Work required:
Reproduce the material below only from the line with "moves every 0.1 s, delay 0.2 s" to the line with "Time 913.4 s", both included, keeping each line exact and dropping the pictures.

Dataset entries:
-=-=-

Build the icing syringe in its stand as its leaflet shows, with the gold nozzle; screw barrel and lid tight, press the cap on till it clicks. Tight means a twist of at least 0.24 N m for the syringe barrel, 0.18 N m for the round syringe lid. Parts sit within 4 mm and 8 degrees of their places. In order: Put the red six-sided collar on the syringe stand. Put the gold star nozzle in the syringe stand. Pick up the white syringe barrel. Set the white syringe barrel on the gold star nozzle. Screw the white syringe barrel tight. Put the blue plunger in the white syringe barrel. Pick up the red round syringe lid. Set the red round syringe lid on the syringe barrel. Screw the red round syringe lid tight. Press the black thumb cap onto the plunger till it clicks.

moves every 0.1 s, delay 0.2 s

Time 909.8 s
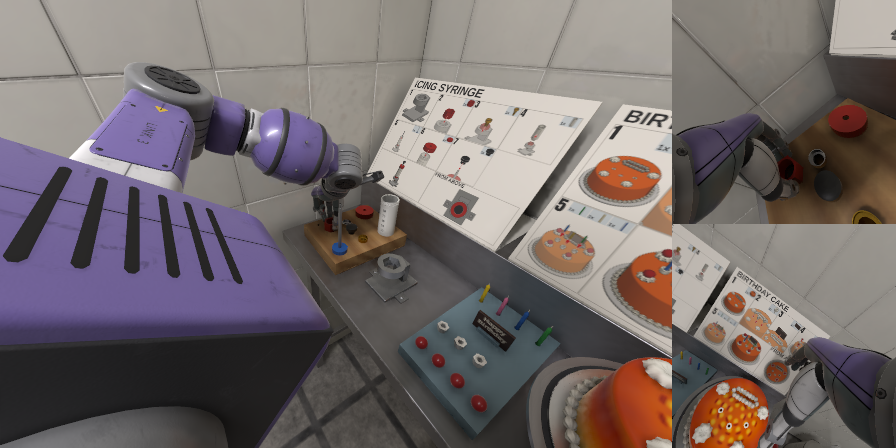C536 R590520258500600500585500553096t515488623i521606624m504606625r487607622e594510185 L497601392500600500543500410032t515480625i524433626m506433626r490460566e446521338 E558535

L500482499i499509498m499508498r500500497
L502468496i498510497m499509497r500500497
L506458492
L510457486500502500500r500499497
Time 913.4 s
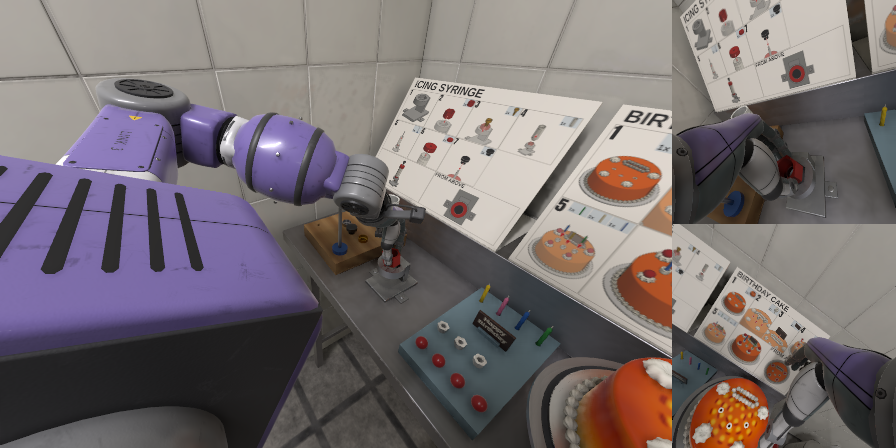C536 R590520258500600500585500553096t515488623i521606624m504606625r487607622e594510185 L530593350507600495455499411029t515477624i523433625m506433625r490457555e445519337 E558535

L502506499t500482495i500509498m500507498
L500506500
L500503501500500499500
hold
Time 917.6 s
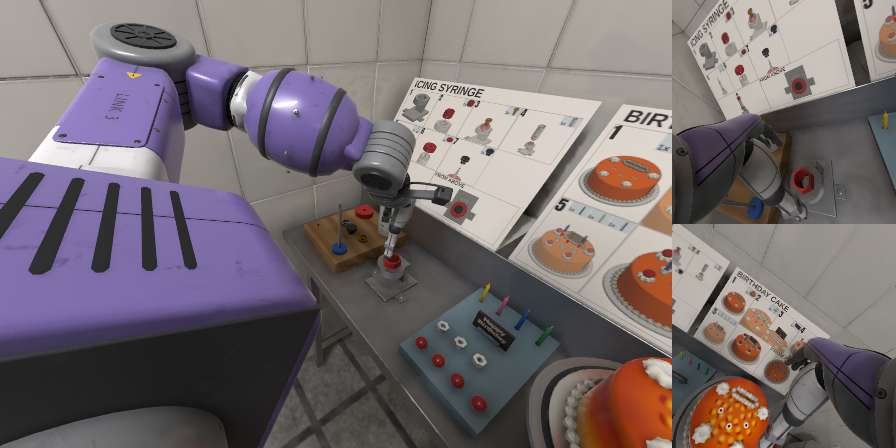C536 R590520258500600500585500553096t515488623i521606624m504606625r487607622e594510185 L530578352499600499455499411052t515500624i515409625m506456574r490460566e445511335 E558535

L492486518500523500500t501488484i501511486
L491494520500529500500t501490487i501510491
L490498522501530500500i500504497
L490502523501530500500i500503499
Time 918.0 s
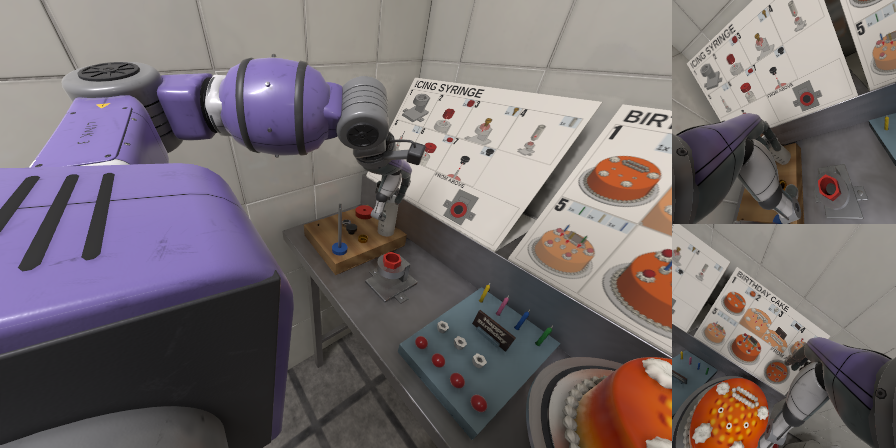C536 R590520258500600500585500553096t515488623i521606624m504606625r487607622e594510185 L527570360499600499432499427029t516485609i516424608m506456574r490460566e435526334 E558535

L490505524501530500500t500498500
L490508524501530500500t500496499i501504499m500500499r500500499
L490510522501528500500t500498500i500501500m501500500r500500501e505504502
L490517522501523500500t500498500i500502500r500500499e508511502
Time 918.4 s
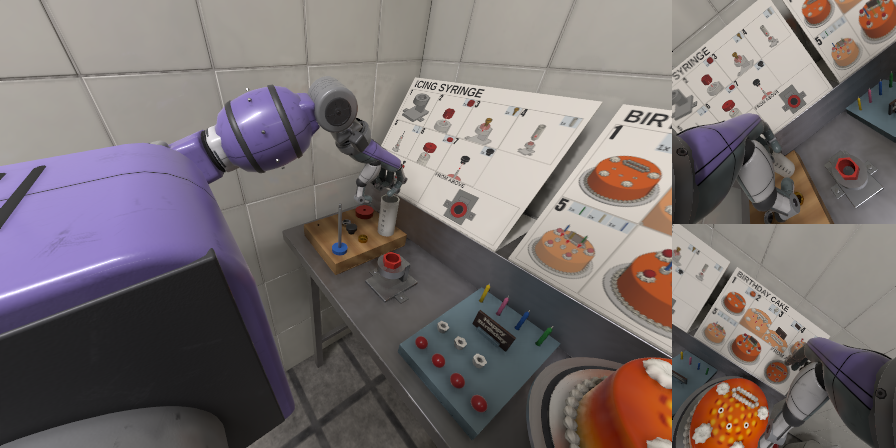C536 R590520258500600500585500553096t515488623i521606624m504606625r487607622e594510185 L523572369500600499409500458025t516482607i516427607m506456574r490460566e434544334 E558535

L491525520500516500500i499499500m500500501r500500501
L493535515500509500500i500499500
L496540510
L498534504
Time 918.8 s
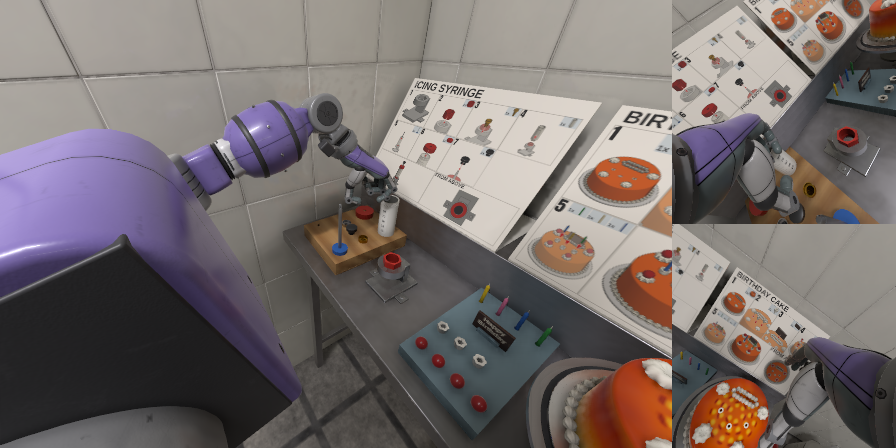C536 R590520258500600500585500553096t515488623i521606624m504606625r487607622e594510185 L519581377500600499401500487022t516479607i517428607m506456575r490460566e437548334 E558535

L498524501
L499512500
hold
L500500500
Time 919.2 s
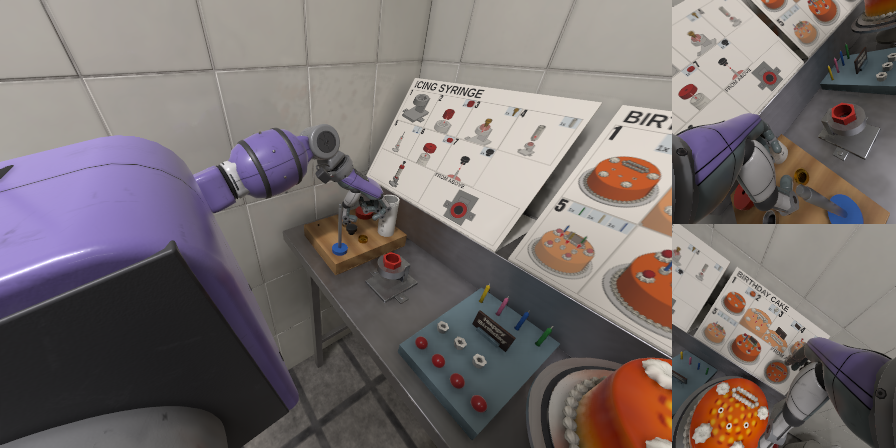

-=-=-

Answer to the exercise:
moves every 0.1 s, delay 0.2 s

Time 909.8 s
C536 R590520258500600500585500553096t515488623i521606624m504606625r487607622e594510185 L497601392500600500543500410032t515480625i524433626m506433626r490460566e446521338 E558535

L500482499i499509498m499508498r500500497
L502468496i498510497m499509497r500500497
L506458492
L510457486500502500500r500499497
Time 913.4 s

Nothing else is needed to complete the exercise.